6. Softmax (on att_scores)	Applied to the (B, nh, T, T) tensor.	Applied to the (B, nh, 1, T) tensor.
7. Output y = att_probs @ v	(B,nh,T,T) @ (B,nh,T,hs) Result: (B, nh, T, hs)	(B,nh,1,T) @ (B,nh,T,hs) Result: (B, nh, 1, hs)

Notice the critical difference in step 4 and 7. With KV caching, the query q_new has a sequence length of 1. This means we are only calculating attention scores for the current token with respect to all keys. The resulting attention output y also has a sequence length of 1, representing the context-aware information for the current prediction.

From Attention to the Next Word

After the attention mechanism (using KV caching) produces its output for the current token, which has a shape like (B, nh, 1, hs), this output undergoes further transformations:

It's typically reshaped or projected back to the model's main embedding dimension, resulting in a tensor of shape (B, 1, d_model). This vector is the rich, context-aware representation of the token we are about to predict.
This single vector then passes through the subsequent Feed-Forward Network (FFN) layer and Layer Normalization within the Transformer block.
Finally, the output from the last Transformer block (still representing a single token prediction, so shape (B, 1, d_model)) is passed to a linear layer (often called the "language model head" or lm_head).
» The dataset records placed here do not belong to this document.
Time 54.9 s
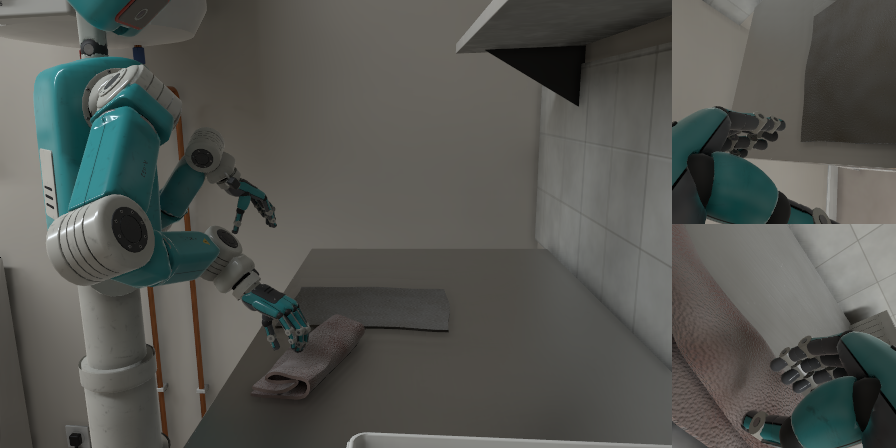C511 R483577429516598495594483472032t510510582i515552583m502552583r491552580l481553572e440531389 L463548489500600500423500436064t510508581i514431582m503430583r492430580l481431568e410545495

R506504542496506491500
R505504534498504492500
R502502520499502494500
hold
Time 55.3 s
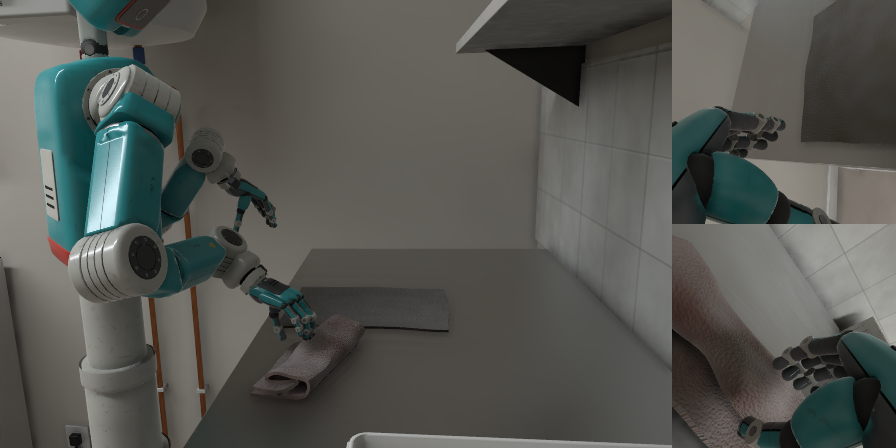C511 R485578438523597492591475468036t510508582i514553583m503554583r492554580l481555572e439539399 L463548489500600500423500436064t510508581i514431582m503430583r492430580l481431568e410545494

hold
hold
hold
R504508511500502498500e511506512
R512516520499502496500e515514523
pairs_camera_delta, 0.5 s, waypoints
This layer projects it from d_model to the vocabulary size (vocab_size).
The result is a tensor of logits of shape (B, 1, vocab_size). These logits are raw, unnormalized scores for every possible token in the vocabulary.
A softmax function is applied to these logits to convert them into probabilities.
A sampling strategy (like greedy sampling, top-k sampling, or nucleus sampling) is then used to select the actual next token from this probability distribution.

And the cycle repeats for the next token, again leveraging the (now updated) KV cache!

The Big Wins: Benefits of KV Caching

KV caching isn't just a minor tweak; it's a fundamental optimization for LLM inference:

Drastic Speed-up: Reduces the computational load from O(T²) per token (in attention) towards O(T) in typical scenarios for the K,V generation part, and the QK^T multiplication becomes much smaller.
Reduced Memory Bandwidth: Less data needs to be loaded and processed for K and V calculations at each step.
Enables Longer Sequences: Makes generating very long sequences of text practically feasible, as the cost of each additional token doesn't grow as quadratically.

Conclusion

KV caching is a cornerstone of efficient autoregressive inference in Transformer-based Large Language Models. By intelligently reusing previously computed Key and Value states, it dramatically reduces computational overhead, allowing for faster text generation and the ability to handle much longer sequences. Understanding KV caching is key to appreciating how modern LLMs can generate extensive and coherent text so rapidly.